To the west and northwest the mountain crests gradually lower until they merge with the uplands of the Bluegrass and the Pennyrile; the elevation drops from about 2,000 feet in the southeast to less than 800 feet along the western rim. The lowest point in the State is 257 feet above sea level, near Hickman in Fulton County, at the extreme southwest. The larger streams in the Mountain region have some wide flood plains with alluvial and rock terraces. Wind gaps, such as Cumberland Gap, and the water gaps, like the Breaks of Sandy, are of frequent occurrence. The surface rocks are sandstones and shales, with practically no limestones. The valley soils are deep and yield excellent crops.
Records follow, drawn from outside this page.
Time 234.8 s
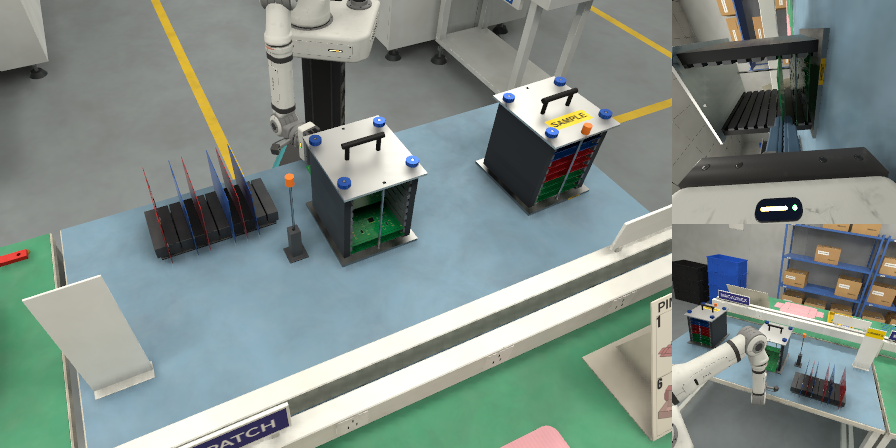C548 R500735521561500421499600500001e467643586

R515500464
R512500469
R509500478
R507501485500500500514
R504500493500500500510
Soils on the ridges are thin and easily washed away during cultivation.

The Knobs region is bounded on the inner side by the rolling Bluegrass downs, and on the outer by the escarpments at the edge of the mountain region in the east, and of the Pennyrile in the west. It has the appearance of an irregular plain out of which rise many erosive remnants of the Mountain and Pennyrile plateaus. The knoblike shapes frequently seen in these remnants have suggested the name of the region. The escarpments, also considered part of the Knobs, rise from 200 to 500 feet above the drainage and cover an area of about 2,200 square miles. The Kentucky and the Ohio Rivers are the only navigable streams here. The soils, composed largely of weathered shales, erode rapidly when cultivated, and for this reason large areas remain wooded. While not rich, they will yield good crops under proper cultivation. The larger part of the Cumberland National Forest lies in the eastern Knobs.

Within the encircling arms of the Knobs on one side, and the Ohio River on the other, lies the Bluegrass region, about 8,000 square miles in extent. It is a gently rolling upland, from 800 to 1,000 feet above sea level. Almost everywhere it is cleared of its original forests and is either cultivated or in pasturage. A few open, grass-swarded woodlands remain, especially around the more pretentious manors ; and there are uncleared glens and dells where the smaller streams fall rapidly from the high downs to the main streams.
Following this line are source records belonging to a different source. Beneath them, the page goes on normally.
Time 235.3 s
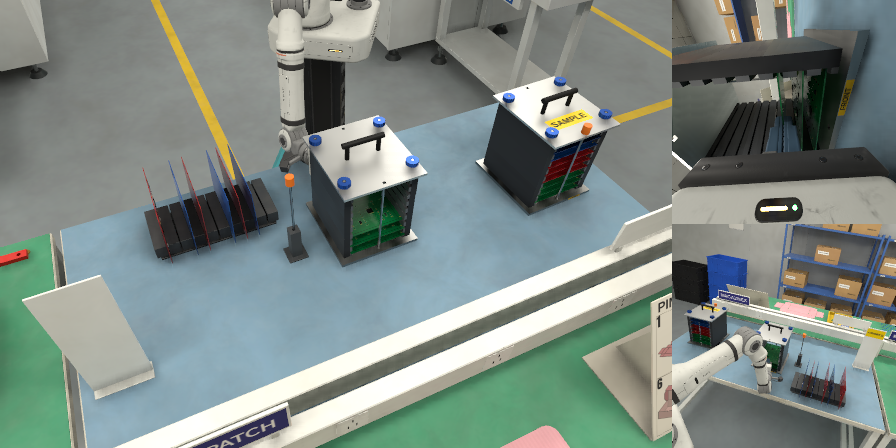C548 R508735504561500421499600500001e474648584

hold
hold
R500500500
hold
This region is divided into three sections, differentiated by their underlying Ordovician limestone : the inner Bluegrass, the Eden shale belt, and the outer Bluegrass. The first, about 2,400 square miles, has the richest soils due to the underlying limestones with their high phosphate content. Its surface is very gently rolling. The second, about 2,500 square miles, lies as a broad belt around the inner Bluegrass, and is underlain by limestone not so rich in phosphorus, and with a large shale and silica content. Its soils, while good, are easily eroded, producing steep slopes and V-shaped valleys. The third is like the first, but the soils on the whole are not quite so rich.
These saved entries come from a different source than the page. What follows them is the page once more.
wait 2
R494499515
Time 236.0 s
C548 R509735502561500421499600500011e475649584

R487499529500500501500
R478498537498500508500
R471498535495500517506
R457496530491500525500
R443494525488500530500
The large area lying at the southern end of the central plain, of which the Bluegrass region is the northern section, is known as the Pennyrile. Pennyrile takes its name from the local pronunciation of Pennyroyal, an annual plant of the mint family, which grows luxuriantly in this region. It comprises about 7,800 square miles, and is separated from the valleys of the western Knob and southern Mountain regions by an escarpment which, in the Knob area, is called Muldraugh's Hill. The eastern portions of the region rise 600 and 700 feet above sea level, but they drop gradually on the west to about 400 or 500 feet, as they approach the Purchase in the southwest and the western coal fields along the Ohio. The streams cut broad valleys except in the karst or sinkhole areas, where only the larger streams flow on the surface.

The scenery of the Pennyrile is varied from gently rolling farm lands to cliffs and scarps, and from open fields to forested rocky hillsides. The sinkhole part of the region was originally known as the Barrens, because the first settlers found it almost completely lacking in trees and were unable to discover water for themselves and their stock. The lack of trees was the result of continual forest burnings by the Indians to make grasslands upon which the buffalo might feed, and the water scarcity was caused by underground drainage. Neither condition resulted from any barrenness of soil. After white men gained control of the region, it was reforested.

Waters, either surface or underground, are abundant. In the underground drainage courses are thousands of miles of subterranean passages including Mammoth Cave. The soils are principally residual, varying from sandy and silt loams in the east to the limey, phosphorous soils in the west. Frequent coatings of loess or windblown deposits are found on the uplands, and alluvial clays or gravels along the Tennessee and Cumberland Rivers.

The Western Coal Field, an area of about 4,680 square miles, is bounded on the north by the Ohio River and elsewhere by the Pennyrile. The region is characterized by sandstone and wooded ridges, rock shelters, and cliffs. However, the proportion of level lands is so much greater that the Western Coal Field in some places resembles the prairie States. Some valuable timber remains and there are large areas in which second growth timbers are flourishing. On the uplands the soil is a yellow silt loam, thin where hilly, but deeper elsewhere. Transported soils cover the bottom lands.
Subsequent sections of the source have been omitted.